Consider your code here:
Code:
decl String:buffer[100];
buffer = "This is a string";
In SourcePawn, the second line changes the array pointer address to whatever "this is a string" ends up becoming, but does not actually change the string in memory. Basically, your array will point at a new, meaningless location in memory, which your script will have no problem reading from, and will be printed out as gibberish.

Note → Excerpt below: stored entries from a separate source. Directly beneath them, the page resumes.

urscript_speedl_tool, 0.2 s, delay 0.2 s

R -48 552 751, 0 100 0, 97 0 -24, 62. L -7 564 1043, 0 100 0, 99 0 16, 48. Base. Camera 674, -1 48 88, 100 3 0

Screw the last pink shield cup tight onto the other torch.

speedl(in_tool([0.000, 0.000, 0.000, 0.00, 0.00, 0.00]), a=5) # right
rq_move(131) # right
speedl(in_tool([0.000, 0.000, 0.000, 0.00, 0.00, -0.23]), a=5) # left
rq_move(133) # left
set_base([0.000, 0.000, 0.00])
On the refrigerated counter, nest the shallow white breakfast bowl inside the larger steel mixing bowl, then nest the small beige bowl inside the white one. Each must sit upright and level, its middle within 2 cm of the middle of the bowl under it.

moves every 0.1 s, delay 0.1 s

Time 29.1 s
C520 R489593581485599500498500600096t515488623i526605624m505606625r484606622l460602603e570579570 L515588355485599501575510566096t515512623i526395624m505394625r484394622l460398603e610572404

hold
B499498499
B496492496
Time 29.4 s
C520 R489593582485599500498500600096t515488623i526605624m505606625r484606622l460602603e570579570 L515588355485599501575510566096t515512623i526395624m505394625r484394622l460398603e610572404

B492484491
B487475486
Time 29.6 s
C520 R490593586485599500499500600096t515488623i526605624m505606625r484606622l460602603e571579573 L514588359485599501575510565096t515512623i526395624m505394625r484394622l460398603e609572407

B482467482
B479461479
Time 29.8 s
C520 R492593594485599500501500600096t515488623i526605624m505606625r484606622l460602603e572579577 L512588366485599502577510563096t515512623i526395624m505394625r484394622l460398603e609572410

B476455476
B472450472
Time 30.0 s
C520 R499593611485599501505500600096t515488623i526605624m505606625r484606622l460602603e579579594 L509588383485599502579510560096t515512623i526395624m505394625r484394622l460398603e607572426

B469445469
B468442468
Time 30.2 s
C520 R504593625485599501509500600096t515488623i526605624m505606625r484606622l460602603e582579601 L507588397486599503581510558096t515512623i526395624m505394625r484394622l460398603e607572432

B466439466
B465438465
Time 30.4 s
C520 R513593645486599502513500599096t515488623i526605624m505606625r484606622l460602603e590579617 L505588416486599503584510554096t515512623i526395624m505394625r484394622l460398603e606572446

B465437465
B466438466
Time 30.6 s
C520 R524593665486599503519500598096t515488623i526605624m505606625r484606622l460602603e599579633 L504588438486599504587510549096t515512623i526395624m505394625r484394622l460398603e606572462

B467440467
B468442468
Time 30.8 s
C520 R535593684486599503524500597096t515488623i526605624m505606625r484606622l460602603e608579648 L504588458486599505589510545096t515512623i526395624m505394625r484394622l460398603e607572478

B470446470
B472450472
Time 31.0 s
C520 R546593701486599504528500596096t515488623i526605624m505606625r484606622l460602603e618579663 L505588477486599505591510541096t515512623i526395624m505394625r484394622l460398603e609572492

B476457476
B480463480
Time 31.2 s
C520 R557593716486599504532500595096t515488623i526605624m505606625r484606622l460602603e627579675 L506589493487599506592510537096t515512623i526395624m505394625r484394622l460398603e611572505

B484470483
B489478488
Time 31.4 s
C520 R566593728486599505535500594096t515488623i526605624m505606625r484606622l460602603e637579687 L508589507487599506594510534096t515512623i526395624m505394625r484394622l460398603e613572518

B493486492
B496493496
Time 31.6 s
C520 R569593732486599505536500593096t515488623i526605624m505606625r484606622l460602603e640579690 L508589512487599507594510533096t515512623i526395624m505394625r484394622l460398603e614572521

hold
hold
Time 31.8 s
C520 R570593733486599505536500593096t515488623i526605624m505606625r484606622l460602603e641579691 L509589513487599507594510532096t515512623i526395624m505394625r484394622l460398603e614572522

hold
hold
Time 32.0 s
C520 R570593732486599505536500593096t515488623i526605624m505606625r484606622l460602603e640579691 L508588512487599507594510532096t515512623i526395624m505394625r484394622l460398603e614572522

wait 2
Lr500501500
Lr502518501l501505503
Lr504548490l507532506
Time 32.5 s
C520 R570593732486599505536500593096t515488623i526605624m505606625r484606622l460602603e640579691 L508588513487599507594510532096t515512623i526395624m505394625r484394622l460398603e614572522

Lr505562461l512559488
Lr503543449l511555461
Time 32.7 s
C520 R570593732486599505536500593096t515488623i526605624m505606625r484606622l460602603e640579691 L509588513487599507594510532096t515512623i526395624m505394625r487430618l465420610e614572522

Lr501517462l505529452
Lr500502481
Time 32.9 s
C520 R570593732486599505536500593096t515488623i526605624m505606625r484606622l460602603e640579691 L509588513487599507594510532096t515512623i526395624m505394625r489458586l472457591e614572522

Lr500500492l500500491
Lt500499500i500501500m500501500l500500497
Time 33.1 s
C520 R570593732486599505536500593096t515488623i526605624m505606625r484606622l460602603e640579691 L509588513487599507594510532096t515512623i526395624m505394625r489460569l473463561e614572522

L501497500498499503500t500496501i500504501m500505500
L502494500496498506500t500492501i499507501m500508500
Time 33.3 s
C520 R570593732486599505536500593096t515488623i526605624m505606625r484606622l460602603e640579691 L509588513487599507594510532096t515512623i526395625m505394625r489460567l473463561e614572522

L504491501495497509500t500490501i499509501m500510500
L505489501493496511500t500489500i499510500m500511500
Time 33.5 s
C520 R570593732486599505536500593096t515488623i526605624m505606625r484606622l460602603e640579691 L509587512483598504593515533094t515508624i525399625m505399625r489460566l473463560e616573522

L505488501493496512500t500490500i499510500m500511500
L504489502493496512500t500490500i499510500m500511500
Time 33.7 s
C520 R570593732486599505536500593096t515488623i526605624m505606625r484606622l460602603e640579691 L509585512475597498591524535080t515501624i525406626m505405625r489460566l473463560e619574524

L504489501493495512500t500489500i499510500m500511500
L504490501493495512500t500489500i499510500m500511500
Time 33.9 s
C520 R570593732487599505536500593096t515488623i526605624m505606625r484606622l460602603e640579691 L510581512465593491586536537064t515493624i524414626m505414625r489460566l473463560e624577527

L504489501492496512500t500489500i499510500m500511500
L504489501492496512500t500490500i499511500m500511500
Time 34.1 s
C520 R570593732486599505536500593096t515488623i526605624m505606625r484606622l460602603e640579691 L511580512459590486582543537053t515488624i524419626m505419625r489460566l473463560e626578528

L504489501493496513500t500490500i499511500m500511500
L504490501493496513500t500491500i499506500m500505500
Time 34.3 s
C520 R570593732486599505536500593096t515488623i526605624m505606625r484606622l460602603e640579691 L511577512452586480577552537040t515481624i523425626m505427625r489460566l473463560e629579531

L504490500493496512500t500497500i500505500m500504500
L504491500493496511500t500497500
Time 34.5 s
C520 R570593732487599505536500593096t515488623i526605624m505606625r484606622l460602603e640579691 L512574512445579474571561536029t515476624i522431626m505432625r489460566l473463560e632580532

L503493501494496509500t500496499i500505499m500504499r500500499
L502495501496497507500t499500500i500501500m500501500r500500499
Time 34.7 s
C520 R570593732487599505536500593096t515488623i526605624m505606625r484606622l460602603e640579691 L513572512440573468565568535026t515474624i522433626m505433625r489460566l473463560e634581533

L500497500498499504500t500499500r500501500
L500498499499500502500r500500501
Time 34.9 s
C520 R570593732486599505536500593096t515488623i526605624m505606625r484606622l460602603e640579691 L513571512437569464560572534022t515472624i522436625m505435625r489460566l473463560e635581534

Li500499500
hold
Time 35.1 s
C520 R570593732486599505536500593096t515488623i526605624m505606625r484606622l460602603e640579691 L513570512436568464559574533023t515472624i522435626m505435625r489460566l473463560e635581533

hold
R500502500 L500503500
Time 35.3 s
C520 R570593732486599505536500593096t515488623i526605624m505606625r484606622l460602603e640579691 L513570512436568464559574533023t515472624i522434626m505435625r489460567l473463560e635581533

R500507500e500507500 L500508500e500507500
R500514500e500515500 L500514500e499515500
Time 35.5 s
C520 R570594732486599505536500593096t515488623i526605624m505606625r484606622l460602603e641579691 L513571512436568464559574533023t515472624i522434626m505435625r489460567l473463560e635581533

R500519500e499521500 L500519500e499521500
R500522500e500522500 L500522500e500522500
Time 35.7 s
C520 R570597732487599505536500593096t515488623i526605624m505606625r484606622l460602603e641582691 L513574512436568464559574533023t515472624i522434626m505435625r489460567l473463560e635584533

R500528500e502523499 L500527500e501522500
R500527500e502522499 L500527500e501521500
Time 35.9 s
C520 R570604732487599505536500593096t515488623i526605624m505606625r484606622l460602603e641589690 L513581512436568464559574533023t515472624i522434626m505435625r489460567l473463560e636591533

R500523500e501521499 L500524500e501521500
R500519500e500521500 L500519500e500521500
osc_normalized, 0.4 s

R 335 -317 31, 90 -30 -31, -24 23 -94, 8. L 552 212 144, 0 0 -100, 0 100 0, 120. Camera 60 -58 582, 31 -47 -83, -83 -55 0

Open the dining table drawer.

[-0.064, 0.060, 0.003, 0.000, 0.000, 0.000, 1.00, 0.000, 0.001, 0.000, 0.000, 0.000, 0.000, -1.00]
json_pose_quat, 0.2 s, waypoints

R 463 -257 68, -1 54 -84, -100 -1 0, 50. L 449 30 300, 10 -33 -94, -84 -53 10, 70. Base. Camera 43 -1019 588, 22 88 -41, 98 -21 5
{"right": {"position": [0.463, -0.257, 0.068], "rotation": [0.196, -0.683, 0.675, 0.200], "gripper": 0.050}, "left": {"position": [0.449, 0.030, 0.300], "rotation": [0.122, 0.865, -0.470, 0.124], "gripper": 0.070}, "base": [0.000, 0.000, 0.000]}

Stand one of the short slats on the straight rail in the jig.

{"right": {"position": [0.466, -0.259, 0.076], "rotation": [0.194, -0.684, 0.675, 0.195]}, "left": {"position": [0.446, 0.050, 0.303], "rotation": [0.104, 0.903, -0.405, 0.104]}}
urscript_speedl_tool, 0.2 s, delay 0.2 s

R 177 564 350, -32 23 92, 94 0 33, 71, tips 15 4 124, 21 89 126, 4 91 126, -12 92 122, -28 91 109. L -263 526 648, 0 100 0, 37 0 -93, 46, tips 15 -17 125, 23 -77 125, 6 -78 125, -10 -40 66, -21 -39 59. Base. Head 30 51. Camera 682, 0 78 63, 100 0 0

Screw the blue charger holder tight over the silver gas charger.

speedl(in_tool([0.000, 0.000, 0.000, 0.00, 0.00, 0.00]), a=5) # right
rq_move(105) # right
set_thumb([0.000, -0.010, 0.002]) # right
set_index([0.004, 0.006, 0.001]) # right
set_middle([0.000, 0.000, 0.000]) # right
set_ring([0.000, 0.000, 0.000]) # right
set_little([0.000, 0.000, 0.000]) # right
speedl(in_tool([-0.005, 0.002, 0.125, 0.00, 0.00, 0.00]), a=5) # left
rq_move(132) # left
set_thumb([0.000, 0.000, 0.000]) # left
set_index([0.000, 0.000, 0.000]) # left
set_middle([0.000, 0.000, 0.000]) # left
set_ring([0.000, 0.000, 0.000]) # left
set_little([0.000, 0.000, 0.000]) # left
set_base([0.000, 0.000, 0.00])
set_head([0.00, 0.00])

The following are acceptable:
Code:
new String:buffer[100] = "This is a string"; // Assignment like this during creation is acceptable
new String:buffer_2[] = "This is also a string"; // buffer_2's length will be auto-sized
decl String:buffer_3[100];
strcopy(buffer_3, "This is another string");
Similarly, you have to use the function "StrEqual(string_1, string_2)" to do logical comparisons of strings.
Languages that accept the straight-on assignment like you propose , such as PHP, are actually interpreting your intent in the compiler and sort of correct the logic to do what you would intuitively expect - assign the string into the array, and not change the memory address. SourcePawn doesn't do that for you.
The reason you get a LOT of gibberish output is because the script is actually reading from memory until it encounters the end-of-string character , '/0'. This character is automatically appended to all strings in memory, and this why a 2-character string like "at" actually takes 3 bytes. This system trusts that the provided memory address is valid, however, and it has no defense against random selection of a new memory address other than to keep reading until it happens across another end-of-string character from another string in memory.
Though I don't know the source code, I would expect strcopy(dest, source) to be faster than a pass-through with Format and is preferred unless your new string requires complex combination of several sources.